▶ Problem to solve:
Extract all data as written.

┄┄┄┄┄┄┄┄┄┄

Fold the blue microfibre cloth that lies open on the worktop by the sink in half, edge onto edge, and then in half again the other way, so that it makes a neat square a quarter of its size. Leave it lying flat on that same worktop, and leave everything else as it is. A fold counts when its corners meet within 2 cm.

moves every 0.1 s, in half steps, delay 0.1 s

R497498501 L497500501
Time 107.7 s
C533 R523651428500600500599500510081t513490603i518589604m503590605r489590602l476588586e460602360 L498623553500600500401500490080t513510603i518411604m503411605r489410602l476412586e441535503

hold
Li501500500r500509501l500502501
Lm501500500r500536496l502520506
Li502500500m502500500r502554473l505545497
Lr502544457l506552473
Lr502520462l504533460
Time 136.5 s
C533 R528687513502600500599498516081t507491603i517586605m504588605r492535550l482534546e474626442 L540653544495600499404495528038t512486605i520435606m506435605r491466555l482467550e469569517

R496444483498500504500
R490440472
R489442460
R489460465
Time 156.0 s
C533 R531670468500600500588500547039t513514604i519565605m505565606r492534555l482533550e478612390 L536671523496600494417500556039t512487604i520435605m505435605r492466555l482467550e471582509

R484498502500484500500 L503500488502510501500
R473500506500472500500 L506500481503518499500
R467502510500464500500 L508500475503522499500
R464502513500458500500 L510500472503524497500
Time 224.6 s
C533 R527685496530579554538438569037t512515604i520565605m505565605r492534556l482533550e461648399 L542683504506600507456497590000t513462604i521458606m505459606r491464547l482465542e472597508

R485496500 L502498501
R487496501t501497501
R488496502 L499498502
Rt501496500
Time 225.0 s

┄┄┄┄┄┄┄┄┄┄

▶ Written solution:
Fold the blue microfibre cloth that lies open on the worktop by the sink in half, edge onto edge, and then in half again the other way, so that it makes a neat square a quarter of its size. Leave it lying flat on that same worktop, and leave everything else as it is. A fold counts when its corners meet within 2 cm.

moves every 0.1 s, in half steps, delay 0.1 s

R497498501 L497500501
Time 107.7 s
C533 R523651428500600500599500510081t513490603i518589604m503590605r489590602l476588586e460602360 L498623553500600500401500490080t513510603i518411604m503411605r489410602l476412586e441535503

hold
Li501500500r500509501l500502501
Lm501500500r500536496l502520506
Li502500500m502500500r502554473l505545497
Lr502544457l506552473
Lr502520462l504533460
Time 136.5 s
C533 R528687513502600500599498516081t507491603i517586605m504588605r492535550l482534546e474626442 L540653544495600499404495528038t512486605i520435606m506435605r491466555l482467550e469569517

R496444483498500504500
R490440472
R489442460
R489460465
Time 156.0 s
C533 R531670468500600500588500547039t513514604i519565605m505565606r492534555l482533550e478612390 L536671523496600494417500556039t512487604i520435605m505435605r492466555l482467550e471582509

R484498502500484500500 L503500488502510501500
R473500506500472500500 L506500481503518499500
R467502510500464500500 L508500475503522499500
R464502513500458500500 L510500472503524497500
Time 224.6 s
C533 R527685496530579554538438569037t512515604i520565605m505565605r492534556l482533550e461648399 L542683504506600507456497590000t513462604i521458606m505459606r491464547l482465542e472597508

R485496500 L502498501
R487496501t501497501
R488496502 L499498502
Rt501496500
Time 225.0 s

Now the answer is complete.